The sharing economy is expected to grow from $14 billion in 2014 to $335 billion in 2025. Most often, the sharing economy is described as the peer-to-peer activity of receiving, giving, or sharing access to goods and services.
Expansion in this industry simply means that people like to monetize stuff they don’t use all the time. After Uber and Airbnb, sharing economy is touching fintech with social capital and economic sharing.
Peer-to-peer lending, payment possibilities, and equity crowdfunding are proving to be the three leading areas where sharing economy has the highest potential. According to Forbes, P2P lending has grown massively and is a new source of fixed income for investors. Take, for instance, Funding Circle that allows people to lend directly to businesses and Lemonade, the first P2P insurance company.
Blockchain under commercialization
Financial institutions have an array of Blockchain applications to leverage, such as trade surveillance, fraud deterrent, prediction, and stock markets, KYC and anti-money laundering, international money transfer, and so on.
Take, for instance, cross-border payments, which are a chronic pain for banks paralyzed by a lethargic and low-paced process. Cross-border payments take as much as up to a week to get realized.As per Deloitte, Blockchain-based payments from B2B and P2P result in 40-80 percent reduced transaction costs. As per a projection by McKinsey & Co. blockchain can drive $50-60 billion in transcontinental B2B and $3-5 billion in P2P payments.
Westpac and Australian Bank partnered with Ripple – an enterprise Blockchain company for cross-border payments, in an instance. IBM & Maersk collaborated for a global trade platform to find and develop scalable Blockchain solutions in Fintech.
Customer Intelligence through Digital
If banks and other financial institutions’ idea of what their customers value has been hazy, it’s about time to change that.

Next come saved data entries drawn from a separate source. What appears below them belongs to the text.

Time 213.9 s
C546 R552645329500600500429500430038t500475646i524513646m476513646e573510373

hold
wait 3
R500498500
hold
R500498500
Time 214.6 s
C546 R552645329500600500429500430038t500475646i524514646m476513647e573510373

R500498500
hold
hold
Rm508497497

Previously, customer intelligence was based on simple heuristics, built from surveys and focus groups.
Now, as digital becomes mainstream and normal, technology advances are giving banks and fintech companies more opportunity to collect, store, and analyze customer data to derive insight.

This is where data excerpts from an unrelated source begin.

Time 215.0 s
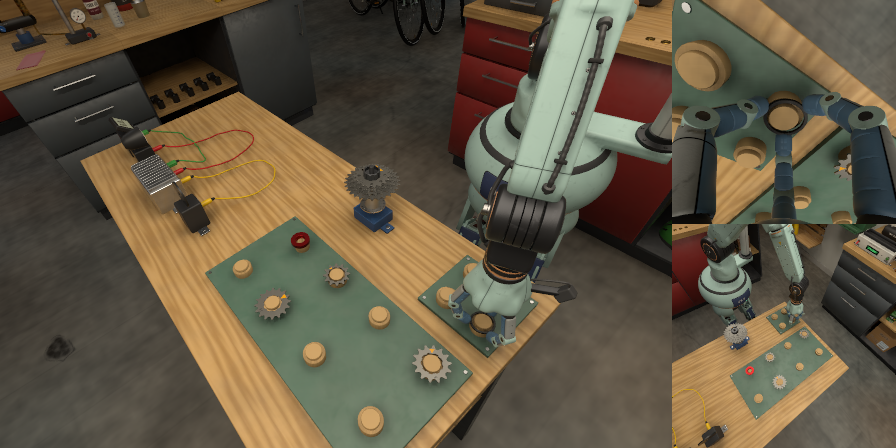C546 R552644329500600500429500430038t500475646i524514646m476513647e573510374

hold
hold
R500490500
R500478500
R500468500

Banking and financial services companies are now looking for AI and analytics to have a bottom-line impact in 2020 and beyond. According to Opus Research study conducted on 400 decision-makers, banks and financial services companies are the top ones looking for artificial intelligence and analytics solutions to offer a better customer experience powered by data and insights.
Reshoring and Localization with Robotics and AI
The past 20 years have seen many companies, especially from the US and Europe, outsourcing some of their more repetitive and mundane tasks to other parts of the world that offer more cost-effective labor.
Simultaneously, artificial intelligence is getting steadily integrated into the banking sector right from ATM to customer-facing chatbots that automate petty functions. As AI capabilities get more mature and accessible, along with the increasing cost of labor globally, functions that were once outsourced off-shore, will get back home and localized.
Already, leading financial services and technology companies are coming together to address key pressure points, reduce costs, and mitigate risks. These companies are working on focused initiatives such as logical reasoning, pattern identification, physical sensors, social and emotional intelligence, and mobility to replace the bank teller and yet offer a well-rounded experience to the fintech customer.
Even though cybersecurity concerns line the path for financial services in the digital age, the industry is not backing down. The number of people using contactless payments stood at 440 million in 2018 and is expected to reach 760 million by 2020, according to Statista.
As financial services providers turn from competition to collaboration, a lot will happen in the fintech industry that will help customers leverage solutions for a more immersive and easy digital experience.